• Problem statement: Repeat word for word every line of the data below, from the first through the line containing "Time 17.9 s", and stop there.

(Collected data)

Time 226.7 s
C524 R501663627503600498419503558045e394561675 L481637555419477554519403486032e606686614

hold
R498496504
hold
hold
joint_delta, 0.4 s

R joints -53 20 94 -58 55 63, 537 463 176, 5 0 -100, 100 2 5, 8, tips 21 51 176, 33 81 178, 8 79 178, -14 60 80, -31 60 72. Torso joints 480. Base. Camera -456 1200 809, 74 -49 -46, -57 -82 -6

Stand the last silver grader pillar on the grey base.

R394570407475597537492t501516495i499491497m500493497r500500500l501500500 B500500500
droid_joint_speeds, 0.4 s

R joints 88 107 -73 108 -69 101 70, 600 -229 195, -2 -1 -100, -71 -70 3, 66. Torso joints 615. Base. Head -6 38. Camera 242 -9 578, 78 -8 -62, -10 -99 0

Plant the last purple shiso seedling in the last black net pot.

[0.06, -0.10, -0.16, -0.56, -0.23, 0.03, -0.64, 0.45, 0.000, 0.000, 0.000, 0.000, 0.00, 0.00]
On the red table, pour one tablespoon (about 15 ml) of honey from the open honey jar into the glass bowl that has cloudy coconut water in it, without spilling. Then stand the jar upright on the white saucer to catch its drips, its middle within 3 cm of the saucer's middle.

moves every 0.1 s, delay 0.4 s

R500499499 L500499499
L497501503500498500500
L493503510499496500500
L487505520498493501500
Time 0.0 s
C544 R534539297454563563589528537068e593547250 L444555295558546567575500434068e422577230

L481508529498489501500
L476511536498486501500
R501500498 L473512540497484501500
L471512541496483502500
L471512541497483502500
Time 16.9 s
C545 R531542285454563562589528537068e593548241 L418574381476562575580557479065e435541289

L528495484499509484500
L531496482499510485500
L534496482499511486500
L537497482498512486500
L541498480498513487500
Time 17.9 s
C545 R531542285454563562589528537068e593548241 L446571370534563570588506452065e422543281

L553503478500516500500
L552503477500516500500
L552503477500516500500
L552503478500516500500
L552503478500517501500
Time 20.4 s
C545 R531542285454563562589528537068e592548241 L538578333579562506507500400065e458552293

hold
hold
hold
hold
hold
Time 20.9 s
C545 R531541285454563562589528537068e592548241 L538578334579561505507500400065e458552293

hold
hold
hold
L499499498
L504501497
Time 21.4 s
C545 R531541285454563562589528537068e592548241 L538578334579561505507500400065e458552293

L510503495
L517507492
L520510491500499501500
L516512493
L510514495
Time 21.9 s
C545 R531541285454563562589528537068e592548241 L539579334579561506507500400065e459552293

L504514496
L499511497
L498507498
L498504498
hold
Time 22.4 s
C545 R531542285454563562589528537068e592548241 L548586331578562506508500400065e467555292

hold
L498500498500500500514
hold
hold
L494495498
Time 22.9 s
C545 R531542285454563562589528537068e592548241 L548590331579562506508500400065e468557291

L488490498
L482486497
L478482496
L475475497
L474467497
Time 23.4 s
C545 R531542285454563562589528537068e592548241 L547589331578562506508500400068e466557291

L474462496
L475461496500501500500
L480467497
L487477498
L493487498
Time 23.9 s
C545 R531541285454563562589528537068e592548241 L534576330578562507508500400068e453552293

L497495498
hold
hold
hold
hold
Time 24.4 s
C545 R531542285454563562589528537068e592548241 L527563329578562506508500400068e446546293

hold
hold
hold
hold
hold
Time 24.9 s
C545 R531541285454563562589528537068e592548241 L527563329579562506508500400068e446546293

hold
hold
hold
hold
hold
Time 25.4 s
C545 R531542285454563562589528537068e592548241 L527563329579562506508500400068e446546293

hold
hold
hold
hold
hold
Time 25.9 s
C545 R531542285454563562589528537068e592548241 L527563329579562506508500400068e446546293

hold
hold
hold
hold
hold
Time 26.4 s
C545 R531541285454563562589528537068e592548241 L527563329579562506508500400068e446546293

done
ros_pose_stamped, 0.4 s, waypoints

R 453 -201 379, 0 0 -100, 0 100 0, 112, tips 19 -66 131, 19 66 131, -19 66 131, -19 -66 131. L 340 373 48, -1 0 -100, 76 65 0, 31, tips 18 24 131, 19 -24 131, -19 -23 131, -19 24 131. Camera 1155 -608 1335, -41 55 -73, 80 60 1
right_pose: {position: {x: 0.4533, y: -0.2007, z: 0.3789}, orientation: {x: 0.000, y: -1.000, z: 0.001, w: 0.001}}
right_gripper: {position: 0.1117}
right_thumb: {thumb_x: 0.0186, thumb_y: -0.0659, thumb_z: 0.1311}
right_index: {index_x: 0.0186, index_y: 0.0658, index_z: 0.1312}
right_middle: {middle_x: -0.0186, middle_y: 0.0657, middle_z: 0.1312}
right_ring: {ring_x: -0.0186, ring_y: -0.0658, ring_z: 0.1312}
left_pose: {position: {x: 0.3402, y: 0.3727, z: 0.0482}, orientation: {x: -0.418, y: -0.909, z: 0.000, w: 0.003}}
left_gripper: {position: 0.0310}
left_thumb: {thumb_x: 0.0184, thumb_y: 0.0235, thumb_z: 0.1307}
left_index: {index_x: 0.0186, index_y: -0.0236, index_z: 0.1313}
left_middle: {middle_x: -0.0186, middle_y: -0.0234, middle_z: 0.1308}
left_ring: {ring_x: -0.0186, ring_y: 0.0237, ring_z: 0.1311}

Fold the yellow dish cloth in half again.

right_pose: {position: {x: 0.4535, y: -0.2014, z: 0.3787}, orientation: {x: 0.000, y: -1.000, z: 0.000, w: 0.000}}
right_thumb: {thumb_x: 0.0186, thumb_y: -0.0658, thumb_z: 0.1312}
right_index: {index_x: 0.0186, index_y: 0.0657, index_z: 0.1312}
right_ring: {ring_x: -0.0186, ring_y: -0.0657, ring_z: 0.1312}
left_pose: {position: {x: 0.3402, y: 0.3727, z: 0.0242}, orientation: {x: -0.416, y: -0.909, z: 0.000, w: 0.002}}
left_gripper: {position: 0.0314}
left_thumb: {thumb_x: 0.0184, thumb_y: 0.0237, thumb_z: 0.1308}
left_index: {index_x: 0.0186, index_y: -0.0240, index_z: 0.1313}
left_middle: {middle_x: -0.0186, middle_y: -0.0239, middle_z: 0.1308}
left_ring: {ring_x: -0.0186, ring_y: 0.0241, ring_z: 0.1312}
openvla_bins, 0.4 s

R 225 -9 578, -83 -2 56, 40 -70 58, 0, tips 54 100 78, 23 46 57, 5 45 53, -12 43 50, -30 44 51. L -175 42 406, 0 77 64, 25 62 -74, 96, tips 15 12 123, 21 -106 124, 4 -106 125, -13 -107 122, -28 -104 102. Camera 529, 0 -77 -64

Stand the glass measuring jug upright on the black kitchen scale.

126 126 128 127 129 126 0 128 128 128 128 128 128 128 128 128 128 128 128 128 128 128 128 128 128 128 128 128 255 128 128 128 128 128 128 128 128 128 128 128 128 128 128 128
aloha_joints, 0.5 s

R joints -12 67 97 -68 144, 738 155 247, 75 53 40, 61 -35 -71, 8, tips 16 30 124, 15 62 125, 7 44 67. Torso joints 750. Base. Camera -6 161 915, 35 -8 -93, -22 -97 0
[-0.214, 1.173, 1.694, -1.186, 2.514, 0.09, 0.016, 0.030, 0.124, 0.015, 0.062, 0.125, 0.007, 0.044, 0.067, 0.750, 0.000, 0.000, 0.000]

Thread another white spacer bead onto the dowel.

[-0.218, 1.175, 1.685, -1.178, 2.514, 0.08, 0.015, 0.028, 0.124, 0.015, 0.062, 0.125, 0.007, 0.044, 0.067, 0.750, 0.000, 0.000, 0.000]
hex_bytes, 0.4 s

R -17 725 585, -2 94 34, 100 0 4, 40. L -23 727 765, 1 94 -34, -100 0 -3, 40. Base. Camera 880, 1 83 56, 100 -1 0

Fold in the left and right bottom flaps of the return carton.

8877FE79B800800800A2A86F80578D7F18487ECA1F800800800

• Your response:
Time 226.7 s
C524 R501663627503600498419503558045e394561675 L481637555419477554519403486032e606686614

hold
R498496504
hold
hold
joint_delta, 0.4 s

R joints -53 20 94 -58 55 63, 537 463 176, 5 0 -100, 100 2 5, 8, tips 21 51 176, 33 81 178, 8 79 178, -14 60 80, -31 60 72. Torso joints 480. Base. Camera -456 1200 809, 74 -49 -46, -57 -82 -6

Stand the last silver grader pillar on the grey base.

R394570407475597537492t501516495i499491497m500493497r500500500l501500500 B500500500
droid_joint_speeds, 0.4 s

R joints 88 107 -73 108 -69 101 70, 600 -229 195, -2 -1 -100, -71 -70 3, 66. Torso joints 615. Base. Head -6 38. Camera 242 -9 578, 78 -8 -62, -10 -99 0

Plant the last purple shiso seedling in the last black net pot.

[0.06, -0.10, -0.16, -0.56, -0.23, 0.03, -0.64, 0.45, 0.000, 0.000, 0.000, 0.000, 0.00, 0.00]
On the red table, pour one tablespoon (about 15 ml) of honey from the open honey jar into the glass bowl that has cloudy coconut water in it, without spilling. Then stand the jar upright on the white saucer to catch its drips, its middle within 3 cm of the saucer's middle.

moves every 0.1 s, delay 0.4 s

R500499499 L500499499
L497501503500498500500
L493503510499496500500
L487505520498493501500
Time 0.0 s
C544 R534539297454563563589528537068e593547250 L444555295558546567575500434068e422577230

L481508529498489501500
L476511536498486501500
R501500498 L473512540497484501500
L471512541496483502500
L471512541497483502500
Time 16.9 s
C545 R531542285454563562589528537068e593548241 L418574381476562575580557479065e435541289

L528495484499509484500
L531496482499510485500
L534496482499511486500
L537497482498512486500
L541498480498513487500
Time 17.9 s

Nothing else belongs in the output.